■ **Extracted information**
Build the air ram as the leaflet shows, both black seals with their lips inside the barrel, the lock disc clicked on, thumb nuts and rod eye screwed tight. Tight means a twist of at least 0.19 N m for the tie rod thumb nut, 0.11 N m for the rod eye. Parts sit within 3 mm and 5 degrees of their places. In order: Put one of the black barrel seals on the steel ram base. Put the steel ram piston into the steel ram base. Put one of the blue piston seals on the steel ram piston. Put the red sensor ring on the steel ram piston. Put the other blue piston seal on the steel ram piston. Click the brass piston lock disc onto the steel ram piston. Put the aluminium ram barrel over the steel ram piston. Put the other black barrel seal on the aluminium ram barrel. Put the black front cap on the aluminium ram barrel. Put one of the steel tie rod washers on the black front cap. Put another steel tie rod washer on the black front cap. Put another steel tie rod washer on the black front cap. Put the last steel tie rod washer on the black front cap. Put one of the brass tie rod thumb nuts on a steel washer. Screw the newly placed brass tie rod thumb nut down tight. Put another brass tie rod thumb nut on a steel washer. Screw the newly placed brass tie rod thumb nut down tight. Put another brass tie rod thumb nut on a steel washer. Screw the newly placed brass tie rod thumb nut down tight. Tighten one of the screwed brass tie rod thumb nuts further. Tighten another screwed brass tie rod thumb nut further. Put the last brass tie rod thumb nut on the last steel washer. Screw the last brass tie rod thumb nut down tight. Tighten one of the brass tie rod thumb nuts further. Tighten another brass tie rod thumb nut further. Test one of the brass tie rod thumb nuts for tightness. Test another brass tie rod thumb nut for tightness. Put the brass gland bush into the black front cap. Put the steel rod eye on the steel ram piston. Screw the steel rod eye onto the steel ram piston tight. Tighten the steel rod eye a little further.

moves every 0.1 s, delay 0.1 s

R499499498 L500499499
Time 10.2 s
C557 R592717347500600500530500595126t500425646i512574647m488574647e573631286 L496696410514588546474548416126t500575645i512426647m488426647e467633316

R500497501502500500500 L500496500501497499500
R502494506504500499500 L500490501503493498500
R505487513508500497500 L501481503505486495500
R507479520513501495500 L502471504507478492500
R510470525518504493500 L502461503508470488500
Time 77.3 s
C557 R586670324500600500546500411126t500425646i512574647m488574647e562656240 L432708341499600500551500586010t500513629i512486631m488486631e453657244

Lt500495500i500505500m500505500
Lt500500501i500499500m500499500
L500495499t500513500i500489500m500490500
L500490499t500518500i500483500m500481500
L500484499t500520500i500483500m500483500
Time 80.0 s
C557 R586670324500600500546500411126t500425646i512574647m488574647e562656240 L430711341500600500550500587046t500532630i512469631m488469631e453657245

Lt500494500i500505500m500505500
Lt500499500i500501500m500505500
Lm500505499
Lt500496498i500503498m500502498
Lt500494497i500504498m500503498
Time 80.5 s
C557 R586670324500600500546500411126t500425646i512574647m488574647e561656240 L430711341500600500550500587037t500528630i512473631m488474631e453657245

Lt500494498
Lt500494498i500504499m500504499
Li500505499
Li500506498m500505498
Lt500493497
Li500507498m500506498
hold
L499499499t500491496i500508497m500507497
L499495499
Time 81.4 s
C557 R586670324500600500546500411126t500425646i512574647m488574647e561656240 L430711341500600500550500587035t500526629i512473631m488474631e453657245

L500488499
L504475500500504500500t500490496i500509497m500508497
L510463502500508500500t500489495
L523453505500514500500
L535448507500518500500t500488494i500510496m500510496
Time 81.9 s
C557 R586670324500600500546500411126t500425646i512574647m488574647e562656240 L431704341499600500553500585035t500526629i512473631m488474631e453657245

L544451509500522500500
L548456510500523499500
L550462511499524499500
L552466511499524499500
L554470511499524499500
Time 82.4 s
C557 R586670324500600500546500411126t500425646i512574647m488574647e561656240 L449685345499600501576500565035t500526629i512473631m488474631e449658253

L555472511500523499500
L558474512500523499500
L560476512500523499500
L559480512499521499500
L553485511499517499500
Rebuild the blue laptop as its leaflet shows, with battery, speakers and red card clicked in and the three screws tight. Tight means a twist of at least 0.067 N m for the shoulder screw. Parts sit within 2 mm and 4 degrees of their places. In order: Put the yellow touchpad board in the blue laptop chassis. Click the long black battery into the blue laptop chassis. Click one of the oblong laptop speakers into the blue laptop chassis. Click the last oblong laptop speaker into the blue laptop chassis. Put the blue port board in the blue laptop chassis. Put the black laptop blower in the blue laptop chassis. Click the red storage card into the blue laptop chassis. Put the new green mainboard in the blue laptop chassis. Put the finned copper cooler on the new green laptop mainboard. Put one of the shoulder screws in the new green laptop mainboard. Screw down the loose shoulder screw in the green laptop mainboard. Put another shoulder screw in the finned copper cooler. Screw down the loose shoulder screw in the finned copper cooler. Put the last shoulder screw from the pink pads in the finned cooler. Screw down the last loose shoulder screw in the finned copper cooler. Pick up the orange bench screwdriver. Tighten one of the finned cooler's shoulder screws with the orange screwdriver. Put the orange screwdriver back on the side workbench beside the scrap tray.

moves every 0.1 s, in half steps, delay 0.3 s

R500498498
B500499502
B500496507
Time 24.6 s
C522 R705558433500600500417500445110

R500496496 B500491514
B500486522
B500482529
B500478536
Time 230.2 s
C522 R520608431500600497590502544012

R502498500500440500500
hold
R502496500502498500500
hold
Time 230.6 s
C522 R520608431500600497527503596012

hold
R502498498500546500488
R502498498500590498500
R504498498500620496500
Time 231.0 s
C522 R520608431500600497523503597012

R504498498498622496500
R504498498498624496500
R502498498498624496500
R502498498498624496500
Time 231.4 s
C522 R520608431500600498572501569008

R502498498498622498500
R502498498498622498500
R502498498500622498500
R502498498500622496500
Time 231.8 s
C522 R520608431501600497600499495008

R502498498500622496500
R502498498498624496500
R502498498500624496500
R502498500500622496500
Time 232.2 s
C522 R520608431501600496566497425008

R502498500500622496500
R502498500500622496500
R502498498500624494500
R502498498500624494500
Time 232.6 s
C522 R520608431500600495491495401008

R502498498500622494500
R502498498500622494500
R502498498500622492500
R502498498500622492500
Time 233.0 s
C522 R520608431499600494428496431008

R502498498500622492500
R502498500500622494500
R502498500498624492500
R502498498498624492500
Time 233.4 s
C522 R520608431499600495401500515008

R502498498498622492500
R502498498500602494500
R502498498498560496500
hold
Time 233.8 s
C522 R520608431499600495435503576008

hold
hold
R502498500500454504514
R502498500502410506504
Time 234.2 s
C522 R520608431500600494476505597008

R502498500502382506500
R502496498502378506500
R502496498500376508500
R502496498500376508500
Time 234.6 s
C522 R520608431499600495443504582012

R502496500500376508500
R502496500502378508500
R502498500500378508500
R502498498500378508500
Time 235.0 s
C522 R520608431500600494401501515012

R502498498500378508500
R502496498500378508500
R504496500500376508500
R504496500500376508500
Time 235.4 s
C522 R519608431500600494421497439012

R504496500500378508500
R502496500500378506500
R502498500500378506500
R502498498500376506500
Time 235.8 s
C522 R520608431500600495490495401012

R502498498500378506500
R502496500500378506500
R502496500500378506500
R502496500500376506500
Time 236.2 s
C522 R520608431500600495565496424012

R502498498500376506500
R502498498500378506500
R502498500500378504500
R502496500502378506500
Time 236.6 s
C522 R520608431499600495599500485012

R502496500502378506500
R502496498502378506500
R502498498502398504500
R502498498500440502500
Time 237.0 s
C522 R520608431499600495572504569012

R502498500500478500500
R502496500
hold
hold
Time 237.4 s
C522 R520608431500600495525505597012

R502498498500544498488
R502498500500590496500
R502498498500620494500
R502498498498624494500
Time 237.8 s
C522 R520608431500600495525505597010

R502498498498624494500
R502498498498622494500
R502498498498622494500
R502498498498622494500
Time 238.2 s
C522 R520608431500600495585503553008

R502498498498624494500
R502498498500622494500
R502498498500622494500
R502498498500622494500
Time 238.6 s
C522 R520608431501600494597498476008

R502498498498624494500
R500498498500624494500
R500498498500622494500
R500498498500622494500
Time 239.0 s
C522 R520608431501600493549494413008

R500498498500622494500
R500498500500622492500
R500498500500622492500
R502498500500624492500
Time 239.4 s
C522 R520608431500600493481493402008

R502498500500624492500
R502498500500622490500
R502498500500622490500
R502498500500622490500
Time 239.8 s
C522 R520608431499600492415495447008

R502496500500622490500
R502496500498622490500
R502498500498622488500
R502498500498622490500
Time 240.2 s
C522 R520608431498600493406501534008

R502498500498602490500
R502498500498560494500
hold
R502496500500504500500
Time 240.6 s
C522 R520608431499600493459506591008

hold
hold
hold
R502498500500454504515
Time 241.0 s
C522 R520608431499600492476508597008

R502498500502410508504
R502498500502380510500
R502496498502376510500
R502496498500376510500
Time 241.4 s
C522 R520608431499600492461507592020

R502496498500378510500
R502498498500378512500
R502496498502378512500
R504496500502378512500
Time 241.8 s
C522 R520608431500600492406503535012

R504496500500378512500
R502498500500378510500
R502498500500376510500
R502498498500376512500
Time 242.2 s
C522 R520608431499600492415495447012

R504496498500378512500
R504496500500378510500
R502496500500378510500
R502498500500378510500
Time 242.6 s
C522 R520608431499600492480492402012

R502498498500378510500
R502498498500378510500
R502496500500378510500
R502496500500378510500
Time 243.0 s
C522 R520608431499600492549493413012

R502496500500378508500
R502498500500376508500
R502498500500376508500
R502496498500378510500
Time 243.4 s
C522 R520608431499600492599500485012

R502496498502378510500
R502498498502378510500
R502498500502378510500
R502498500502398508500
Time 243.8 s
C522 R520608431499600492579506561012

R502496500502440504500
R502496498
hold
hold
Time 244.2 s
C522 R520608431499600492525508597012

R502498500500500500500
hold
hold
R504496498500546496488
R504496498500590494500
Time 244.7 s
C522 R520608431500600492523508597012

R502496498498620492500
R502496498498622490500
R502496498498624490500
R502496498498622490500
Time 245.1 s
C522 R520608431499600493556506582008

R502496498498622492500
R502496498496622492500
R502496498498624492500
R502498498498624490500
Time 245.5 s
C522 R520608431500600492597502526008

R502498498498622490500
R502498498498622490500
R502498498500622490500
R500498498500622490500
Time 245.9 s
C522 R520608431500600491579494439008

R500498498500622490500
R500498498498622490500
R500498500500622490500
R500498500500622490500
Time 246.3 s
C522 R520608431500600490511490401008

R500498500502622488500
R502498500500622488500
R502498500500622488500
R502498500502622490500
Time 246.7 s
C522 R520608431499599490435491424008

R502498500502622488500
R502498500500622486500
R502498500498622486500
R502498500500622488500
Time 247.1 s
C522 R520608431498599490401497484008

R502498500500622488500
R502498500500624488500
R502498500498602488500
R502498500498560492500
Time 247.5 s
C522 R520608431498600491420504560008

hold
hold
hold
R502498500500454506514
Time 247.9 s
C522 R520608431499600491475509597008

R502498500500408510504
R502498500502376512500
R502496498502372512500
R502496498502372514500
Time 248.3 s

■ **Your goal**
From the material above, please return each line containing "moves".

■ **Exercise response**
moves every 0.1 s, delay 0.1 s
moves every 0.1 s, in half steps, delay 0.3 s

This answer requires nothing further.